| Exemplary
rural broadcasters recognized by colleagues
September 2006
Don Neagle of WRUS Radio in Russellville
and Jim Freeland of WCBL AM-FM in Benton received
the Kentucky Mike award for outstanding personal contributions to
Kentucky broadcasting at the fall 2005 conference of the Kentucky
Broadcasters Association. Both are great examples of good small-town
broadcasters (Freeland said "I have lived the dream"),
but Neagle is an old friend of Al Cross, director of the Institute
for Rural Journalism and Community Issues, so this report
focuses on Neagle.
Francis Nash of Grayson, the recognized historian of Kentucky broadcasting,
introduced Neagle as "a very historic radio figure." He
said, "Don Neagle . . . has become a true household name in
Western Kentucky, and I think Don certainly epitomizes what a small-town
broadcaster is supposed to be, wearing every hat you can think of
– announcer, salesman, news reporter, sports commentator and
manager, and I’m sure probably swept a few floors, too. Folks
in Logan County have been waking up to his smooth delivery, his
sharp insights and his jovial manner for half of a century. His
‘Feedback’ show has served as a platform for local,
regional and national figures. He’s earned the respect of
the community there, and that respect has certainly gone beyond
the boundaries of that community and the radio station."
Neagle, said, "This all I ever wanted to do. My mother made
a picture of me at four years old talking into a little headset
on my uncle’s crystal radio, pretending I was on the radio."

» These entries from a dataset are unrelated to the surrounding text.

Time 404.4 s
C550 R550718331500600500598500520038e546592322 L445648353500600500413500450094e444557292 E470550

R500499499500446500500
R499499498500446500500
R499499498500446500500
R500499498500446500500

Neagle, 68, started broadcasting in 1954 from a remote studio in
his hometown of Greensburg for a Campbellsville station. He moved
from Campbellsville to Harrodsburg to Glasgow to Bowling Green before
going to Russellville in 1958, shortly after the arrival there of
print journalist Al Smith, whom Neagle said "taught me something
about integrity in reporting news." Cross, who worked from
1975 to 1977 at the newspaper Smith owned Russellville, writes:
"Don Neagle is a shining example of the essential role that
small-town journalists must play in their communities -- trusted
reporters, valued commentators, active citizens, community builders
and conveners of civil, public discourse."
Other award winners were: Nash, the Al Temple Award for service
to KBA; Greg Stotlemyer of WTVQ-TV, Lexington,
Kentucky Farm Bureau Communications Award; J.B.
Crawley of Campbellsville and Roger Jeffers of Hopkinsville, J.T.
Whitlock Life Member Award for retiring broadcasters; and Jack Crowner
of Farm
Service Radio Network, Ralph Gabbard Distinguished
Service Award. Crowner, who retired in January from Clear
Channel in Louisville, is a familiar name in farm circles;
he was president of the National Association of Farm Broadcasters
in 1970, its Farm Broadcaster of the Year in 1990 and inducted into
its Hall of Fame in 2004. Stotlemyer, who won the Farm Bureau award
for coverage of big changes in tobacco, told the crowd he "thought
tobacco was cabbage" when he moved to Kentucky years ago, but
"I really enjoyed telling the stories of the farmers around
the state, because they are the backbone of the state."